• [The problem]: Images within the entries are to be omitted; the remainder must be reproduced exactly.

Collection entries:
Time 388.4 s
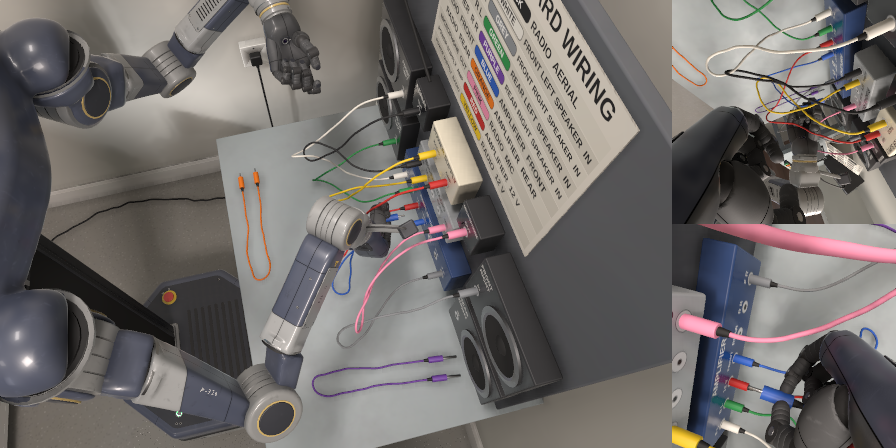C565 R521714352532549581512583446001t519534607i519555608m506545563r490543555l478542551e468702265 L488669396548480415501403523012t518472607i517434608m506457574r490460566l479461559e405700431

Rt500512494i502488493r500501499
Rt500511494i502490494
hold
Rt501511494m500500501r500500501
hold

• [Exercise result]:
Time 388.4 s
C565 R521714352532549581512583446001t519534607i519555608m506545563r490543555l478542551e468702265 L488669396548480415501403523012t518472607i517434608m506457574r490460566l479461559e405700431

Rt500512494i502488493r500501499
Rt500511494i502490494
hold
Rt501511494m500500501r500500501
hold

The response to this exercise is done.